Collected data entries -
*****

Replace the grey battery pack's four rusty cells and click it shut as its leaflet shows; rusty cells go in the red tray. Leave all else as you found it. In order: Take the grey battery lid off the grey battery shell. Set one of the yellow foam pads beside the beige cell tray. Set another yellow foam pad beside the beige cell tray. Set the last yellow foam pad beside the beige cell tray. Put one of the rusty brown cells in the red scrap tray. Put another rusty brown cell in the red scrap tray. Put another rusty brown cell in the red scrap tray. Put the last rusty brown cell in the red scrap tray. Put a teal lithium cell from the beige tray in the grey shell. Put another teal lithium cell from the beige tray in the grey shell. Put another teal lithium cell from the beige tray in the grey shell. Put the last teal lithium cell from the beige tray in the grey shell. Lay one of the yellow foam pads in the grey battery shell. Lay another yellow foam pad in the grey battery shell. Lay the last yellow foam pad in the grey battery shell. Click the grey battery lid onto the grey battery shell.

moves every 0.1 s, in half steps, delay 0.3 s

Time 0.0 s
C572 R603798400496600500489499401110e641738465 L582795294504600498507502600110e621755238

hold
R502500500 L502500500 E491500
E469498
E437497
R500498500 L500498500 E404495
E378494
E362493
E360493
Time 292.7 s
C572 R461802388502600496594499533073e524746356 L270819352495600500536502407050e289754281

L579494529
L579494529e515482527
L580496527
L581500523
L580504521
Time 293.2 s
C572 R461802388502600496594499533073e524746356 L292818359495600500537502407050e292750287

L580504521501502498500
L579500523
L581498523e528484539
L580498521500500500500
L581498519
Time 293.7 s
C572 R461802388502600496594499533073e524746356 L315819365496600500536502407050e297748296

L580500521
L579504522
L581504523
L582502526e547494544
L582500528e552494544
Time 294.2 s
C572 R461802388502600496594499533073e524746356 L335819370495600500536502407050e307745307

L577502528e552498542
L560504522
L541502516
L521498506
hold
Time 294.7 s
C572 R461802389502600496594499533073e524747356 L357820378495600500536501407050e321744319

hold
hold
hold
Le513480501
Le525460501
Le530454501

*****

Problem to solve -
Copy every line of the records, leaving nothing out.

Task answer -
Replace the grey battery pack's four rusty cells and click it shut as its leaflet shows; rusty cells go in the red tray. Leave all else as you found it. In order: Take the grey battery lid off the grey battery shell. Set one of the yellow foam pads beside the beige cell tray. Set another yellow foam pad beside the beige cell tray. Set the last yellow foam pad beside the beige cell tray. Put one of the rusty brown cells in the red scrap tray. Put another rusty brown cell in the red scrap tray. Put another rusty brown cell in the red scrap tray. Put the last rusty brown cell in the red scrap tray. Put a teal lithium cell from the beige tray in the grey shell. Put another teal lithium cell from the beige tray in the grey shell. Put another teal lithium cell from the beige tray in the grey shell. Put the last teal lithium cell from the beige tray in the grey shell. Lay one of the yellow foam pads in the grey battery shell. Lay another yellow foam pad in the grey battery shell. Lay the last yellow foam pad in the grey battery shell. Click the grey battery lid onto the grey battery shell.

moves every 0.1 s, in half steps, delay 0.3 s

Time 0.0 s
C572 R603798400496600500489499401110e641738465 L582795294504600498507502600110e621755238

hold
R502500500 L502500500 E491500
E469498
E437497
R500498500 L500498500 E404495
E378494
E362493
E360493
Time 292.7 s
C572 R461802388502600496594499533073e524746356 L270819352495600500536502407050e289754281

L579494529
L579494529e515482527
L580496527
L581500523
L580504521
Time 293.2 s
C572 R461802388502600496594499533073e524746356 L292818359495600500537502407050e292750287

L580504521501502498500
L579500523
L581498523e528484539
L580498521500500500500
L581498519
Time 293.7 s
C572 R461802388502600496594499533073e524746356 L315819365496600500536502407050e297748296

L580500521
L579504522
L581504523
L582502526e547494544
L582500528e552494544
Time 294.2 s
C572 R461802388502600496594499533073e524746356 L335819370495600500536502407050e307745307

L577502528e552498542
L560504522
L541502516
L521498506
hold
Time 294.7 s
C572 R461802389502600496594499533073e524747356 L357820378495600500536501407050e321744319

hold
hold
hold
Le513480501
Le525460501
Le530454501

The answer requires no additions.